Letztendlich ist es – wie so oft – eine Frage der Prioritätensetzung, welche Bedeutung politische Verantwortliche der Schulsanierung und Neubauten zukommen lassen – und damit verbunden, welche Wertschätzung Kinder – unsere Zukunft und unser kostbarstes Gut – erfahren:
Es ist höchste Zeit, diesen Diskussionsprozess über die Gesamtstrategie bei Schulsanierung und Schulneubau mit allen Verantwortlichen auf Landes- und Bezirksebene systematisch zu beginnen – Doch wann und wer macht den ersten Aufschlag? Wer führt die Akteure sichtbar und zielorientiert zusammen, wer begeistert für die Sache?
Auch die bisherigen Forderungen des BEA Steglitz-Zehlendorf haben leider noch nicht ihre Aktualität verloren:
♦Einführung eines professionellen transparenten Gebäudemanagements: Sofortiger Beginn der Erstellung eines Rahmenplanes für alle Berliner Schulen analog dem Hamburger Modell des Landesbetriebs „ Schulbau“ möglichst unter Nutzung der vorhandenen Datenbank der BIM, in der bereits alle Schulen Berlins katalogisiert wurden.
♦ Abschaffung aller Sonderprogramme, stattdessen jährliche Erhöhung und Verstetigung der Haushaltsmittel für Schulsanierungen auf Landesebene
♦ Einstellung von professionellen Projektverantwortlichen und von zusätzlichem Personal für die Hochbauämter
♦ Mut und Kreativität für unkonventionelle Lösungen
♦ Definition von Mindeststandards für die Qualität von Schulgebäuden
♦ Ein Modellversuch regionales Gebäudemanagement Schulbau, beginnend im Berliner Südwesten
Wenn wir etwas gemeinsam erreichen wollen, muss zunächst klar sein, dass Bildungspolitik kein Thema nur für Sonntagsreden von Politikern sein darf, sondern Bildungspolitik alle politisch Verantwortlichen etwas angeht – auch und insbesondere den Finanzsenator und alle Haushälter im Berliner Abgeordnetenhaus!

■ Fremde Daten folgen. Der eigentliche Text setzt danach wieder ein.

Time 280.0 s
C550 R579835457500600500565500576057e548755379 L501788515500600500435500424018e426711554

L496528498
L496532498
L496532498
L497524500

Mit seiner berühmten „Ruck-Rede“ hat Roman Herzog bereits 1997 eine kritische Bilanz unserer gesellschaftlichen Situation gezogen, die an Aktualität eher noch zugenommen hat. Dabei hob der Ex-Bundespräsident vor allem hervor, dass wir „kein Erkenntnisproblem, sondern ein Umsetzungsproblem“ haben, dass es uns nicht „an Analysen, sondern am Handeln“ fehlt. Und dieses Bewusstsein fehlt uns in Berlin – der BEA Steglitz-Zehlendorf fordert dieses jetzt ein!